This is a version of the talk I’m giving today at the International Autobiography Association European regional conference today.
The 2022 documentary "Three Minutes: A Lengthening," director Bianca Stigter and writer Glenn Kurtz narrate the painstaking search to assemble the most basic identifying information for the places and people represented in three minutes of film taken on ---, 1938 by Kurtz's grandfather. When Kurtz discovered the congealed, vinegarized film stock in his grandfather's closet in 2009 and sent it to the Holocaust Museum for assistance in preservation and digitization. The resulting three minutes of film are a rare look into a Jewish community in Poland before the Holocaust and World War II. The footage is example of what Marlene Kadar theorized as the "autobiographical trace." It was never intended as a formal autobiographical statement, yet it represents a moment in the life of the person who filmed it and a moment in the lives of those he filmed. Paying attention to such traces, fragmentary and residual, is often the only way to encounter the lives of those caught in historical catastrophe that has destroyed all else, both through literal destruction and the destruction of opportunity to create one's own text.
But while it may immediately be obvious what we are looking at when we watch this video, it is utterly opaque who we are looking at, and even where. The film on its own captures a lost moment, but without Kurtz and Stigter's efforts, that moment could only remain a symbol, a collection of nameless people, reduced to our knowledge of later victimization. Kurtz, who wrote a book about his process of researching the film, and Stigter, who continued the research as she worked with Kurtz to compose this documentary, spend years deciphering these three minutes. The film itself runs an hour and nine minutes without incorporating external footage or images. It is a case study in how much a skilled and persistent research can do even with very little obvious information. Through their research, Kurtz and Stigter determine name of the town, the history of its briefly pictured synagogue, the economic context for its bright fabrics and buttons--and the names of 11 of the one hundred and fifty people whose faces appear on camera, one hundred and fifty of the three thousand known to have lived in this village. 2 of these 11 were identified as among the roughly one hundred survivors of the Holocaust.

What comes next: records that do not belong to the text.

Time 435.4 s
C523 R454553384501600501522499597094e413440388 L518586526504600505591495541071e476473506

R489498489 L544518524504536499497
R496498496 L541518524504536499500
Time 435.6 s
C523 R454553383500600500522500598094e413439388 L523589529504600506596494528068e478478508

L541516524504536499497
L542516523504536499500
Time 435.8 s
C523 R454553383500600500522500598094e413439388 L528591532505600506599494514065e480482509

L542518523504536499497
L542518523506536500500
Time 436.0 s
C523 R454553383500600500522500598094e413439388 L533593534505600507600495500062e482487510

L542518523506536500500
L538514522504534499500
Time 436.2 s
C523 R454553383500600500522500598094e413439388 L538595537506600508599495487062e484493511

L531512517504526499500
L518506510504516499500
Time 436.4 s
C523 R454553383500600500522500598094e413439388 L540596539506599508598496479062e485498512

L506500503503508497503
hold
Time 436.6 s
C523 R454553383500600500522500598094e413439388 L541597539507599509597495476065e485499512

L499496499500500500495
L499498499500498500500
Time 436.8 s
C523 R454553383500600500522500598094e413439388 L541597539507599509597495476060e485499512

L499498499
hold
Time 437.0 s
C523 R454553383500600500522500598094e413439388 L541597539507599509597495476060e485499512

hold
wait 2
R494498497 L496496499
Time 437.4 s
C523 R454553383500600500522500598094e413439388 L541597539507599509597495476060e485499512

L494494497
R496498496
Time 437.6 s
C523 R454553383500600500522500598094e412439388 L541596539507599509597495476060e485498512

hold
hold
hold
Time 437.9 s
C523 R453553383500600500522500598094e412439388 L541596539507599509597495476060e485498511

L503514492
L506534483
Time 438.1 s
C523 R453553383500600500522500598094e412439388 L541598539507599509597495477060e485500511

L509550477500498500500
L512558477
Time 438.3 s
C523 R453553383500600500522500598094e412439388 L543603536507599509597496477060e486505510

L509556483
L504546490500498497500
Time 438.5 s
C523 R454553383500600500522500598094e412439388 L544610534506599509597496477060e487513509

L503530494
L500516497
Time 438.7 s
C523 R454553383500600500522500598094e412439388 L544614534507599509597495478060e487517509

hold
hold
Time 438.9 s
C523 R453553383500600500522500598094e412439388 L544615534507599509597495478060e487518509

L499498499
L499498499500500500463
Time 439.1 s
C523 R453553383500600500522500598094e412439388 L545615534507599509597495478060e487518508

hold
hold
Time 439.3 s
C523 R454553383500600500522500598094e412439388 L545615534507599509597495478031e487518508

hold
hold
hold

This film has become a touchpoint for me as I enter into a year of learning as much as I can about the math and statistics behind computational textual analysis, with the goal of developing a computational literary studies project in the area of life writing. I watched it during my winter break, just as I began planning my year of research leave in earnest. For while I am excited about having time to work with data hands on, after having worked with it conceptually for so long, from what I have already experienced of computational textual analysis, there is a part of me that wonders if as a set of methods computational textual analysis can ever live up to the ethical commitments of life writing scholarship. As I prepare to spend time learning how to model texts as bags of words and identify by algorithm stylistic or affective outliers--to knowingly reduce the texts I'm working with to linguistic features, to condense the experience of reading dozens of books to modeling dozens of text files--the makers of this film dwell, dig, imagine, as the title conveys, lengthen their engagement with the sparse data before them. I am haunted by what I felt to be the climax of the film, where the filmmaker creates a collage of the individual faces captured in the footage, slowly and deliberately compiling each individual data point, emphasizing how much has been lost yet somehow recovering their individuality. There is no way to do what Kurtz and Stigter do algorithmically, and without a massive influx of photographic evidence and metadata about the people pictured, there never will be. In short, for all my enthusiasm, I find that the thought of bringing computational methods to life narrative has provoked some level of epistemological crisis for me. What does it mean for me, as a scholar working in the field of life writing, to self-consciously turn away from close attention to individuals and turn toward the avowedly reductive, distancing methods of a computational lens?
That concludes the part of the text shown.